FBI Fires Peter Strzok, Political Lightning Rod Who Criticized Trump
Updated at 7:24 p.m. ET
The FBI has fired an embattled special agent who was removed from the Russia inquiry after internal investigators discovered he had criticized then-candidate Donald Trump in text messages with another bureau official.
Peter Strzok had remained on the FBI payroll until his employment finally was terminated on Friday, his attorney said Monday morning.
The bureau's Office of Professional Responsibility had recommended that Strzok be reprimanded with a demotion and 60-day suspension, but the office of Deputy FBI Director David Bowdich decided instead that Strzok should be fired altogether.
In a statement provided to NPR Monday evening, the FBI said Strzok "was subject to the standard FBI review and disciplinary process after conduct highlighted in the IG report was referred to the FBI's Office of Professional Responsibility." The FBI continued: "OPR reviewed the investigative materials, as well as the written and oral responses of Mr. Strzok and his counsel, and issued OPR's decision. The Deputy Director, as the senior career FBI official, has the delegated authority to review and modify any disciplinary findings and/or penalty as deemed necessary in the best interest of the FBI."
President Trump tweeted Monday afternon saying Strzok "finally" had been let go. "The list of bad players in the FBI & DOJ gets longer & longer," the president also wrote. "Based on the fact that Strzok was in charge of the Witch Hunt, will it be dropped? It is a total Hoax. No Collusion, No Obstruction - I just fight back!"
Strzok had been reassigned off counterintelligence investigations following the discovery of his messages, which included a vow to FBI attorney Lisa Page that "we'll stop" Trump from being elected, complaints about the "smell" of Trump supporters and other such comments sent in real time during the 2016 presidential race.
But he had remained an employee, including apparently following the FBI's decision to have him escorted out of its Washington, D.C., headquarters in June.
Strzok's attorneys called his dismissal "not only a departure from typical bureau practice" but a decision that contradicted earlier commitments by FBI Director Christopher Wray to follow standard process in dealing with its personnel matters.
Strzok has been the target of months of attacks by Trump and his supporters over the text messages, which Strzok exchanged on his official government mobile phone with Page.

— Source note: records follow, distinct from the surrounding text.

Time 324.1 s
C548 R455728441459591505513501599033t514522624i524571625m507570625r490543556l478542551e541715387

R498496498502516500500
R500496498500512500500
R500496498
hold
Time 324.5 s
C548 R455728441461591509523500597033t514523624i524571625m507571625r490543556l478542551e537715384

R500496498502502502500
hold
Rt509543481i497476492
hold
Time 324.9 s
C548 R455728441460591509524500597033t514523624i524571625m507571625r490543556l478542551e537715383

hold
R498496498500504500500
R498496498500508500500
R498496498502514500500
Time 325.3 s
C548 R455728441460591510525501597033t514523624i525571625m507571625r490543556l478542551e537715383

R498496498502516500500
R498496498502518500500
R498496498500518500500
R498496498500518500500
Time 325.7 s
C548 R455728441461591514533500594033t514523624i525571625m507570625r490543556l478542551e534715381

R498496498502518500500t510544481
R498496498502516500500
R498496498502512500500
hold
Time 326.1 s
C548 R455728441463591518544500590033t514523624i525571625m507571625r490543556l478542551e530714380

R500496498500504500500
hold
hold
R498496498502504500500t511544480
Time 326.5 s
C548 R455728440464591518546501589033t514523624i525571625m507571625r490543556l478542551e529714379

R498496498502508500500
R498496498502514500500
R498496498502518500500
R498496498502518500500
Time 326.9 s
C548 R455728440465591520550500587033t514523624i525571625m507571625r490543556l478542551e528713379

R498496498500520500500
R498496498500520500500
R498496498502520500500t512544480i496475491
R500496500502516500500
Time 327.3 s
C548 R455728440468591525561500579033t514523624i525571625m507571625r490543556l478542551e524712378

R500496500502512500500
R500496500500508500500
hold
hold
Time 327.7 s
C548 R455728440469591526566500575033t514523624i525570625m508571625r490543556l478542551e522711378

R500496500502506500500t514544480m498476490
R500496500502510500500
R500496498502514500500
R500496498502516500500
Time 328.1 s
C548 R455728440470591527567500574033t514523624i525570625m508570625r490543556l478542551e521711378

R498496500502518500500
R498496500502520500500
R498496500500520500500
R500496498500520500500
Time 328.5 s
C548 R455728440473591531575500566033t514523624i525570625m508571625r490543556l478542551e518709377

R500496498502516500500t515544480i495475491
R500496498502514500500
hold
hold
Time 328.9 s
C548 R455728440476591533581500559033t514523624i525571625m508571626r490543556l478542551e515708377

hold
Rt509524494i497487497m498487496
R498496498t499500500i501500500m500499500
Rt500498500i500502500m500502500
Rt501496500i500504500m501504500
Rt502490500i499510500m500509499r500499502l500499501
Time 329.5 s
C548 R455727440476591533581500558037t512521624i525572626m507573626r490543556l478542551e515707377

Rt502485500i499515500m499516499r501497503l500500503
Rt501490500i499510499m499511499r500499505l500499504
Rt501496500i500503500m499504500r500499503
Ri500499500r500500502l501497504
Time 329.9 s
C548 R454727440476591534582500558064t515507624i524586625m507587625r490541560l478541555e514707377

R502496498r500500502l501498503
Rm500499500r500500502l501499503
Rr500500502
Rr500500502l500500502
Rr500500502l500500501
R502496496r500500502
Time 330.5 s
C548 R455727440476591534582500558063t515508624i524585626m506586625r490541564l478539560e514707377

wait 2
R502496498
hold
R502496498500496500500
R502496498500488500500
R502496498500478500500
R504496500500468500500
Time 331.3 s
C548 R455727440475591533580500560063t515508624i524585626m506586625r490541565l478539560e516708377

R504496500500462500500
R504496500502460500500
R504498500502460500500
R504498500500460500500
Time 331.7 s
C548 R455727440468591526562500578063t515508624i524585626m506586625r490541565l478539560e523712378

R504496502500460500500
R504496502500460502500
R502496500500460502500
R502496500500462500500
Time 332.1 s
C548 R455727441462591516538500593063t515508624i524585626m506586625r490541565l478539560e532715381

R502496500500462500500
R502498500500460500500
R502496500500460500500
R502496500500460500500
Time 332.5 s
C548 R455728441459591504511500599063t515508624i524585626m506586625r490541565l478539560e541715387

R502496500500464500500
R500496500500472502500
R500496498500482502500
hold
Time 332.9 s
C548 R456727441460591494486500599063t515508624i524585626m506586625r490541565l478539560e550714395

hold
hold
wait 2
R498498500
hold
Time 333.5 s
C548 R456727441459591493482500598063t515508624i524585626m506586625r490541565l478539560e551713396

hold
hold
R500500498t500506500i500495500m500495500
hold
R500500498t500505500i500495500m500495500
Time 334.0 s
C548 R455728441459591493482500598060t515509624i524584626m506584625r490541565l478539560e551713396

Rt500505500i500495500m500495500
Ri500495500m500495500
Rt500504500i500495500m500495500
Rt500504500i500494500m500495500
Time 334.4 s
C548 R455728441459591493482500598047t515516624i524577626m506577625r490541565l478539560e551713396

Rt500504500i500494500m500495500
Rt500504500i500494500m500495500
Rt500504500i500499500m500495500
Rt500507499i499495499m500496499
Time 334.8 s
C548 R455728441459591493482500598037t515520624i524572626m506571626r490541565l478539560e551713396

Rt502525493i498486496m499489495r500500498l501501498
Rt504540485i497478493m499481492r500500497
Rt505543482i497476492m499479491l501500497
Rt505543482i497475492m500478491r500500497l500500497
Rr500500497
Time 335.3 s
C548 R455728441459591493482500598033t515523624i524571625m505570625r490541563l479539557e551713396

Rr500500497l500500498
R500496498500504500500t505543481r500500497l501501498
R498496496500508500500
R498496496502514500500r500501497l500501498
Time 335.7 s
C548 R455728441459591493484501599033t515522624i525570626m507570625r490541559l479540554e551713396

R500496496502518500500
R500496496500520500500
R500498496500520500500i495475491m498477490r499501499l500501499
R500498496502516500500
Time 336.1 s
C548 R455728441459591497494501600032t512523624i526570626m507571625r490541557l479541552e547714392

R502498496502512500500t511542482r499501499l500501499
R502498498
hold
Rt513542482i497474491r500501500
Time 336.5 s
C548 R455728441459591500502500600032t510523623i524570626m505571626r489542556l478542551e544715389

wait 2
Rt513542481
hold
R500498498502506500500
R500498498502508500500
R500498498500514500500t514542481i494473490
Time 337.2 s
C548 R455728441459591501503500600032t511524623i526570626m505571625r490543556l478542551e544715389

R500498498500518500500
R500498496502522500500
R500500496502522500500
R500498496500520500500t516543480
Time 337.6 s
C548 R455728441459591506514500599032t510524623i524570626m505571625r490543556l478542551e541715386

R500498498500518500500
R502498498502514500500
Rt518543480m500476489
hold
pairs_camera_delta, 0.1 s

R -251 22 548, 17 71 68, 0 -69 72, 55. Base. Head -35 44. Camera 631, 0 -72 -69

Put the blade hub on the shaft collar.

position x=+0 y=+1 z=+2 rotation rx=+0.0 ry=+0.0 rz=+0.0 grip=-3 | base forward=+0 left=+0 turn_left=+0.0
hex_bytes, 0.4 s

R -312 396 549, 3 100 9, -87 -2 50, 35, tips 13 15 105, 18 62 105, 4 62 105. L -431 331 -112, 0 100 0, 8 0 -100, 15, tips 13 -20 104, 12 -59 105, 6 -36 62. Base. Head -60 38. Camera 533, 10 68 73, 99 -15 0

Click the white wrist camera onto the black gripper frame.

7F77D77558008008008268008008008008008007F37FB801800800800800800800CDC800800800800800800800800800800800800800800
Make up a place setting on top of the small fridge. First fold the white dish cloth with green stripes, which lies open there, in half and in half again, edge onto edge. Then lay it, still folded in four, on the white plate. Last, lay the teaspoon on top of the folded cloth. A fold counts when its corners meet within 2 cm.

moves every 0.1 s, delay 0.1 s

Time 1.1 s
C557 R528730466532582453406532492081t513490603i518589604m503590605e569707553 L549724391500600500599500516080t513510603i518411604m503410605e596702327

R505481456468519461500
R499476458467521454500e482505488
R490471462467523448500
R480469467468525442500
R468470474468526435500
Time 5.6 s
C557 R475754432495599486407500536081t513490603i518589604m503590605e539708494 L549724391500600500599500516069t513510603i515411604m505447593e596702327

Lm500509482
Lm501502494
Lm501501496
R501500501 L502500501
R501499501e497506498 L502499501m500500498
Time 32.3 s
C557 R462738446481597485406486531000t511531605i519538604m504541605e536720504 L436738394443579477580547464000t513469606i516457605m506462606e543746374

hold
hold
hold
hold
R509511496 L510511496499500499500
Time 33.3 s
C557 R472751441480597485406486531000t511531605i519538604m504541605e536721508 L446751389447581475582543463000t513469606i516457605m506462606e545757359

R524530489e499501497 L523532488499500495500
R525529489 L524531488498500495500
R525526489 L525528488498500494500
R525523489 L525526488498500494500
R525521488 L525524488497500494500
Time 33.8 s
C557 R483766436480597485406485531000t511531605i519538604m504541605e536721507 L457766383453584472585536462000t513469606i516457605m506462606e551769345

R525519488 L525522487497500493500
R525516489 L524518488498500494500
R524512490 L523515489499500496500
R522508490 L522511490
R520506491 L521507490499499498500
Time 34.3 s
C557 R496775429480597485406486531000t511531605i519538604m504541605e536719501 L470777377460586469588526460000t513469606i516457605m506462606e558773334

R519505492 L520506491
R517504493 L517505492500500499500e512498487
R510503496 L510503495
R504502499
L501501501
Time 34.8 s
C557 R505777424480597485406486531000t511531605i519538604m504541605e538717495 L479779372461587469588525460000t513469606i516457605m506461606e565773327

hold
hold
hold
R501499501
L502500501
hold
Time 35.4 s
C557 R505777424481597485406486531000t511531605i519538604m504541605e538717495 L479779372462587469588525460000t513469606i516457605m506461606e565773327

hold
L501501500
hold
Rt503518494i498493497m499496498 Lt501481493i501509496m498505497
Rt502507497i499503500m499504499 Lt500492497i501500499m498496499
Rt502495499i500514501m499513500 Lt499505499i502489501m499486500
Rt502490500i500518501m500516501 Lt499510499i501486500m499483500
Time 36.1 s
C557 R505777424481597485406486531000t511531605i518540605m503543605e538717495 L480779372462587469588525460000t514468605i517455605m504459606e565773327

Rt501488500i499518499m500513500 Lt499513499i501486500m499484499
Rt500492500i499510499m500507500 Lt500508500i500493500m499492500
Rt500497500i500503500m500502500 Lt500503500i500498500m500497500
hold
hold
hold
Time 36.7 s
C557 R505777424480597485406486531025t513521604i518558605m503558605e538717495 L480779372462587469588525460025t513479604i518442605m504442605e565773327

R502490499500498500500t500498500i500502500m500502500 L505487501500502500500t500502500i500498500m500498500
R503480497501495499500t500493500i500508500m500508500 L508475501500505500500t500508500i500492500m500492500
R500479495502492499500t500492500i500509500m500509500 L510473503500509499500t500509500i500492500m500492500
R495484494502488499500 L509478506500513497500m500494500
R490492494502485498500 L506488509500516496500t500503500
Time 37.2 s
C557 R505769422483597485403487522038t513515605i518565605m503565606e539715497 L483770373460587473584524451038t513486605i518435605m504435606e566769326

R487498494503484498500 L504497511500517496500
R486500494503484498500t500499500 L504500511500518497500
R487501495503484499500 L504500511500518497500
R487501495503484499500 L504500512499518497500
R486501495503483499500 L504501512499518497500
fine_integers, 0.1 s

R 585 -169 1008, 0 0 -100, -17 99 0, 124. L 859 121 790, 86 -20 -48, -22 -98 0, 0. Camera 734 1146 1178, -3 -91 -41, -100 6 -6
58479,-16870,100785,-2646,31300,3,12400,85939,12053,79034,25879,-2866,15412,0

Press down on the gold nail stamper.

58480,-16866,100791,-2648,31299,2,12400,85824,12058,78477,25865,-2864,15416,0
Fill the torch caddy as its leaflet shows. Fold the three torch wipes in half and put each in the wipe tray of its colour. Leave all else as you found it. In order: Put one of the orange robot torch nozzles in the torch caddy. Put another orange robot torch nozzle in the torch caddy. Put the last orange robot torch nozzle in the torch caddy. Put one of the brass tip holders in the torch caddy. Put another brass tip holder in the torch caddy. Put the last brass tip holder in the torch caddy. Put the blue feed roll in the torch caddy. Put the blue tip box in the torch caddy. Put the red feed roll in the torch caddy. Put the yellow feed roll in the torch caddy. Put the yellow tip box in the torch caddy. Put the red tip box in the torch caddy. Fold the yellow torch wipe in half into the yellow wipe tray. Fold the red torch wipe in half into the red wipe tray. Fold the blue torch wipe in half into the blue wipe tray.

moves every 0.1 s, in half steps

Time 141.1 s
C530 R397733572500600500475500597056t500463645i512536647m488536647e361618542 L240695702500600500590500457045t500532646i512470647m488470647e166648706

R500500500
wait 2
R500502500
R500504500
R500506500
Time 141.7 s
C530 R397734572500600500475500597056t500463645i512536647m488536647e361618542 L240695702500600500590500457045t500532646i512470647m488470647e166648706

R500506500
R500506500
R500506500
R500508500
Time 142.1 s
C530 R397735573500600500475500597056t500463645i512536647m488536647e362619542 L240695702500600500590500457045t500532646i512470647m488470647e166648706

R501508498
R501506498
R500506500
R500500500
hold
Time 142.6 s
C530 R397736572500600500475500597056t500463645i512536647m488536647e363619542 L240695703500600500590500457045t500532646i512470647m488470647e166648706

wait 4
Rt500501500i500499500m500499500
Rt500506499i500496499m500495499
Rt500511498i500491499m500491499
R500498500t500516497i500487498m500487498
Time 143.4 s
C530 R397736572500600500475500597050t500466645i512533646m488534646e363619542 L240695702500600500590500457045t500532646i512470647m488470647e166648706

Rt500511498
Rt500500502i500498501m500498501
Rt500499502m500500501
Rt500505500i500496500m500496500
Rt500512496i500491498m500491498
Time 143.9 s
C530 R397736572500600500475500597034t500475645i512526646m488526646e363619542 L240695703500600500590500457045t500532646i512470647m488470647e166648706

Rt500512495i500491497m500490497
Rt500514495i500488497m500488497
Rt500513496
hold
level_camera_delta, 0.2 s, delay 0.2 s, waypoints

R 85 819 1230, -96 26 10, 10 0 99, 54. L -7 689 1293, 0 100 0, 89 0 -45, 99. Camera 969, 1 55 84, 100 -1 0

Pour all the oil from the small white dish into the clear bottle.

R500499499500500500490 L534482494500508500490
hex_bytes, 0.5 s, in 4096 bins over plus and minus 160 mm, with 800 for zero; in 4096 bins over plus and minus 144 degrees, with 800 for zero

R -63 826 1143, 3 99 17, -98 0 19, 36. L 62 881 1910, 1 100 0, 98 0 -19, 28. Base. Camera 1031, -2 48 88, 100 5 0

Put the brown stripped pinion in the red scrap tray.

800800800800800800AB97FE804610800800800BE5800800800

The two were having an extramarital affair and used their work devices to conceal that from their spouses, they've acknowledged.
Trump and his Republican allies — particularly in the House of Representatives — argue Strzok and Page embody what they call the "bias" within the FBI and Justice Department that is really at the heart of the department's Russia investigation, which in Trump's construction is a "witch hunt" out to frame him.
Strzok acknowledged to the House Judiciary Committee that he had exchanged all the messages with Page that had been discovered by Justice Department investigators but said the First Amendment protected his right to hold those views and denied he had ever let his beliefs affect any of his official actions.
The face of "bias"
Strzok and Page's story came to light just one day after former national security adviser Mike Flynn concluded his guilty plea in the Russia case with Justice Department special counsel Robert Mueller in December 2017. The attacks about "bias" have continued ever since, including through testimony by Strzok and Page before Congress.
The two have appeared in closed-door sessions before the House Judiciary Committee, and Strzok also testified once in public, on July 12, before a joint hearing of the House Judiciary and House Oversight committees. He told lawmakers that their attacks on federal law enforcement have helped the overall Russian campaign to sow discord within the United States.
Republicans did not like that. Rep. Trey Gowdy, R-S.C., chairman of the House Oversight Committee, upbraided Strzok for failing to see how badly he had undercut confidence in the FBI.
"Agent Strzok has a most unusual and largely self-serving definition of bias ... despite common sense, doesn't think he's biased," Gowdy said. "He thinks calling someone 'destabilizing' for the country isn't biased; he thinks promising to protect the country from someone he hasn't even begun to investigate isn't biased; he thinks promising to 'stop' someone he is supposed to be fairly investigating ... isn't biased."